Explained | What is the case against former DU professor G.N. Saibaba?
The Hindu
The 55-year-old wheelchair-bound academic was arrested from Delhi in 2014 for having alleged Maoist links and subsequently convicted by a Maharashtra sessions court in 2017
The story so far: In the 24 hours between October 14 and 15, former Delhi University professor G.N. Saibaba, was first acquitted by the Nagpur Bench of the Bombay High Court citing a procedural lapse in the Maoist-links case followed by the suspension of his acquittal the next afternoon by a special Bench of the Supreme Court, which stated that the High Court did not consider “the merits of the case including the gravity of the offence”. The acquittal of five other accused persons along with the academic was also suspended.
Gokalkonda Naga Saibaba, 55, is a former professor at Delhi University’s Ram Lal Anand College and was terminated from service by the college in March 2021. The college had suspended him in 2014 when the activist-academic was arrested in Delhi for having alleged Maoist links.
Mr. Saibaba was born in Amalapuram, Andhra Pradesh, in 1967. He completed his Masters in Arts from Hyderabad and joined the Central Institute of English and Foreign Languages to pursue a postgraduate diploma in teaching English in 1991. Mr. Saibaba has been wheelchair-bound since 2008, has been crawling since the age of five because of polio and suffers from medical ailments. According to his family and lawyers, his left hand is presently on the verge of failure,with acute pain spreading to both hands. He suffers from pancreatitis, high blood pressure, cardiomyopathy, chronic back pain, immobility and sleeplessness.
In an interview with The Hindu during a brief three-month period in 2015when he was out on bail for medical treatment, the former professor said that in the 1990s, he started off as a pro-reservation activist against attempts to scrap the reservation policy for lower-caste Indians. He then began campaigning against the Andhra Pradesh Police for what he called “encounter killings” of innocents and Naxalites. He also campaigned against Chattisgarh’s Salwa Judum militia of tribal youths that was mobilised by authorities as a part of the counterinsurgency mission against Naxalites and was declared illegal and unconstitutional by the Supreme Court in 2011.
After teaching in a college in the State for a decade, he moved to Delhi in the early 2000s and began teaching English Literature at Delhi University in 2003. It was also around this time that he began campaigning against the military offensives in tribal areas. He later campaigned in central India’s tribal belt against the Congress government’s Operation Green Hunt, a military offensive aimed at flushing out Maoist rebels.
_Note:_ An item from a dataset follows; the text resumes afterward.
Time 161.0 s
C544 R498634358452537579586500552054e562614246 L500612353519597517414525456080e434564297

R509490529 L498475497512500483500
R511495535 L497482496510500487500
On May 9, 2014, when Mr. Saibaba was on his way home from the University, he was arrested by a joint team comprised of the Maharashtra police, Andhra Pradesh police, and the Intelligence Bureau in a case pertaining to ties with Maoist organisations. The morning after his arrest, Professor Saibaba was flown to Nagpur, where the District Magistrate remanded him to custody in prison. Besides being out on bail on medical grounds for brief periods, the academic has been lodged in the Nagpur Central Jail since 2014, being moved to the jail’s ‘anda cell’ (solitary confinement) since his conviction on March 7, 2017.
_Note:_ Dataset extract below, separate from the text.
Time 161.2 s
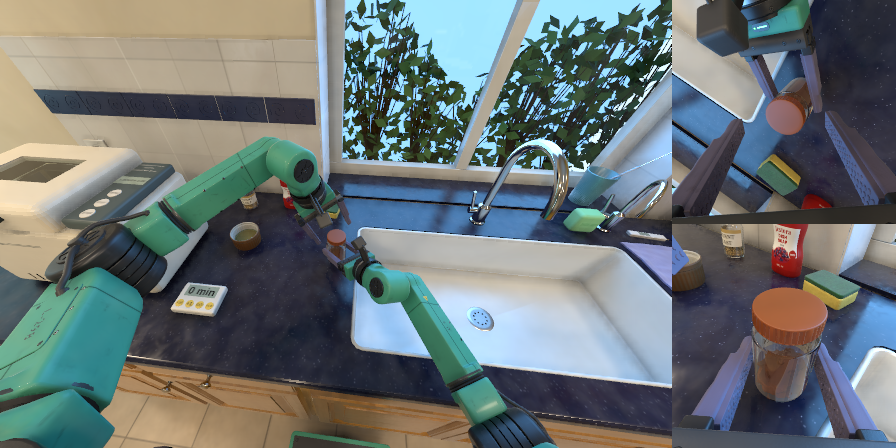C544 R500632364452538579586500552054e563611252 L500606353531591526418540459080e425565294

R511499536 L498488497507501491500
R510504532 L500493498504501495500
In February 2017, a sessions court in Maharashtra’s Gadchiroli district convicted Mr. Saibaba and five others for having connections with and being “active members” of the outlawed Communist Party of India (Maoist) and the Revolutionary Democratic Front (RDF), described by the police and the court order as a front for CPI(M). While the Mr. Saibaba and four others were sentenced to life imprisonment, the sixth accused was given a 10-year term.